ABSTRACT

Exosomes, including human melanoma-derived exosomes (HMEX), are known to suppress the function of immune effector cells, which for HMEX has been associated with the surface presence of the immune checkpoint ligand PD-L1. This study investigated the relationship between the BRAF mutational status of melanoma cells and the inhibition of secreted HMEX exosomes on antigen-specific human T cells. Exosomes were isolated from two melanoma cell lines, 2183-Her4 and 888-mel, which are genetically wild-type BRAF^WT and BRAF^V600E, respectively. HMEX were isolated using a modified, size-exclusion chromatography (SEC) method shown to reduce co-isolation of non-exosome-associated cytokines compared to ultracentrifugation isolation. The immunoinhibitory effect of the exosomes was tested in vitro on patient-derived NY-ESO-1-specific CD8⁺ T cells challenged with NY-ESO-1 antigen. HMEX from both cell lines inhibited the immune response of antigen-specific T cells comparably, as evidenced by the reduction of IFN-γ and TNF-α in NY-ESO-1 tetramer-positive cells. This inhibition could be partially reversed by the presence of anti-PD-L1 and anti-IL-10 antibodies. IL-10 has been demonstrated to be a critical pathway for sustaining enhanced tumorigenesis in BRAF^V600E mutant cells compared to BRAF^WT melanoma cells. Thus, we demonstrate that HMEX inhibit antigen-specific T cell responses independent of the BRAF mutational status of the parent cells. In addition, PD-L1 and IL-10 contribute to the HMEX-mediated immunosuppression of antigen-specific human T cells.
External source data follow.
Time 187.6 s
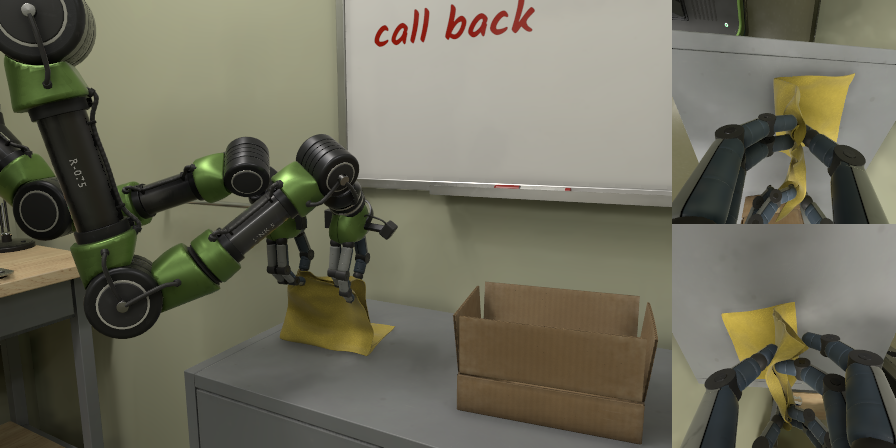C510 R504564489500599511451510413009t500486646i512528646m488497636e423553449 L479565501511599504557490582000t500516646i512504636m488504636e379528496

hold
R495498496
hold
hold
The inhibitory capacity of exosomes should be taken into consideration when developing therapies that are reliant upon the potency of customized, antigen-specific effector T cells.

摘要

已知外泌体，包括人类黑色素瘤衍生的外泌体 (HMEX) 会抑制免疫效应细胞的功能，对于 HMEX，这与免疫检查点配体 PD-L1 的表面存在有关。本研究调查了黑色素瘤细胞的 BRAF 突变状态与分泌的 HMEX 外泌体对抗原特异性人类 T 细胞的抑制之间的关系。从两种黑色素瘤细胞系 2183-Her4 和 888-mel 中分离出外泌体，它们是基因野生型 BRAF ^WT和 BRAF ^V600E， 分别。HMEX 使用改进的尺寸排阻色谱 (SEC) 方法进行分离，与超速离心分离相比，该方法显示可减少非外泌体相关细胞因子的共分离。外泌体的免疫抑制作用在体外对用 NY-ESO-1 抗原攻击的患者衍生的 NY-ESO-1 特异性 CD8 ⁺ T 细胞进行了测试。来自两种细胞系的 HMEX 可相当地抑制抗原特异性 T 细胞的免疫反应，这可以通过 NY-ESO-1 四聚体阳性细胞中 IFN-γ 和 TNF-α 的减少来证明。抗 PD-L1 和抗 IL-10 抗体的存在可以部分逆转这种抑制作用。^{与 BRAF WT}相比， IL-10 已被证明是在 BRAF ^V600E突变细胞中维持增强的肿瘤发生的关键途径黑色素瘤细胞。因此，我们证明 HMEX 抑制抗原特异性 T 细胞反应，而与亲本细胞的 BRAF 突变状态无关。此外，PD-L1 和 IL-10 有助于 HMEX 介导的抗原特异性人类 T 细胞的免疫抑制。在开发依赖于定制的抗原特异性效应 T 细胞效力的疗法时，应考虑外泌体的抑制能力。